For more information:
US statistics – rates are higher for African American women. 🙁
cervical cancer screening
pap tests
Cervical cancer charity – Jo’s trust

And although I think the ribbon campaigns are overdone, the colors for cervical cancer awareness are teal and white. There’s a bunch of products here. Although if you have to pick between buying a product or paying for a test to see the doctor, see the doctor please. 🙂

7 replies on “One year later, one test for you”

  1. Wow, what an ordeal, and how amazing that you beat it. I have to say you are an inspiration, not only your ability to talk about your experiences so freely, but the encouragement, advice, and and push to get the word out.

    Congratulations to you and yours on this special day! And, just so you know, after reading here, I am making a point of it tomorrow morning to ask Antonella (special lady friend) when she had her last pap test. So thanks.

  2. I’m so glad you can celebrate this day! And I’m up-to-date, I promise. I’m on the every-other-year plan because of five years in a row of normal paps, but I still go in annually for a physical and breast exam.

  3. i’m glad you’re all good now. i can’t believe it has been a year already!
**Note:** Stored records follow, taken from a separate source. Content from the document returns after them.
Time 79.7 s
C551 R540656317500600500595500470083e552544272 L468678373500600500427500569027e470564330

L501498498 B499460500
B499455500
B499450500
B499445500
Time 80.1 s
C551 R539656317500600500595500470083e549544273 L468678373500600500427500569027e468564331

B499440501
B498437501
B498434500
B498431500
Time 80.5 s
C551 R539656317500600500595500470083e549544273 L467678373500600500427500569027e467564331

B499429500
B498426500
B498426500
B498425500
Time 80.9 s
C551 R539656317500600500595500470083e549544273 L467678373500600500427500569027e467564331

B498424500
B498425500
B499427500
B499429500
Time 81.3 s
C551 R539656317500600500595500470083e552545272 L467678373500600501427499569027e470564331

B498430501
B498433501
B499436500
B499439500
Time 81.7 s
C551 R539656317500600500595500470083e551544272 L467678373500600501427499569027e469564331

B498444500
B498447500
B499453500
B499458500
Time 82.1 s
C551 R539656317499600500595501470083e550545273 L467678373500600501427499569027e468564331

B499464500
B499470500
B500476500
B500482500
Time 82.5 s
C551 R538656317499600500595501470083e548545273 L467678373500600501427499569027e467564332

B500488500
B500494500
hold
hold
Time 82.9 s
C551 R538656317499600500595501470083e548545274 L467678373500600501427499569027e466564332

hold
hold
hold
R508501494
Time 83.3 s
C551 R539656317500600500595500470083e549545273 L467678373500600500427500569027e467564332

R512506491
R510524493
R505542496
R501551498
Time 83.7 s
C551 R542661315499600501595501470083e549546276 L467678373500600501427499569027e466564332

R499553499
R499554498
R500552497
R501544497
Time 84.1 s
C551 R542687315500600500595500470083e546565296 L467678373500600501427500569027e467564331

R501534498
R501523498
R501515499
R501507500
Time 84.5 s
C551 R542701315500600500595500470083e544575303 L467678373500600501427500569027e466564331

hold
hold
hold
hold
    here in australia we have a national register thing and they send you reminder letters when you need to get them. your results are also stored there so they send you a letter to go and get another test if your results were unclear or something too. (i had that last time because of an ‘inadequate sample’). our doctor’s office also actually rings you up and reminds you too and asks when you want to have your appointment. we have a similar set up for mammograms to i think, though i am not of the age to have them yet.

  4. I never really identified myself as a “survivor” since I was never diagnosed with cancer. However, for some reason, after your post, I kinda do feel like a survivor! If left untreated, my situation could have had a very different ending.

    I think it all started in early 2000ish, my family dr. called me after a pap test to state that I needed to go for a biopsy due to an abnormal pap result. I was now going for colposcopies every 6 months. (once a year didn’t look so bad at this point)

    I was diagnosed with Dysplasia.

    My coposcopy results would come back low grade/inconclusive. After a year and a half of this, my (amazing) Dr. at the time suggested that I have a procedure called a LEEP due to these repetitive inconclusive results.

    On April 9th, 2002 I had my LEEP. I remember my results coming back and Dr. Dempsey saying my Dysplasia was actually high-grade and that we had done the right thing by having the procedure.

    I have now gone back to having a pap test once a year and have been without a call back since my procedure.

    So I will totally echo your sentiments. Get checked! I was lucky in how early it was caught. Don’t let it get any further than it needs to!

  5. Thanks for a wonderful post and an important reminder! I know that as someone who religiously gets her annual pelvic, I’m more the exception than the rule. It should be the other way around, and it should take a tragedy to convince someone! Congrats on being cured!!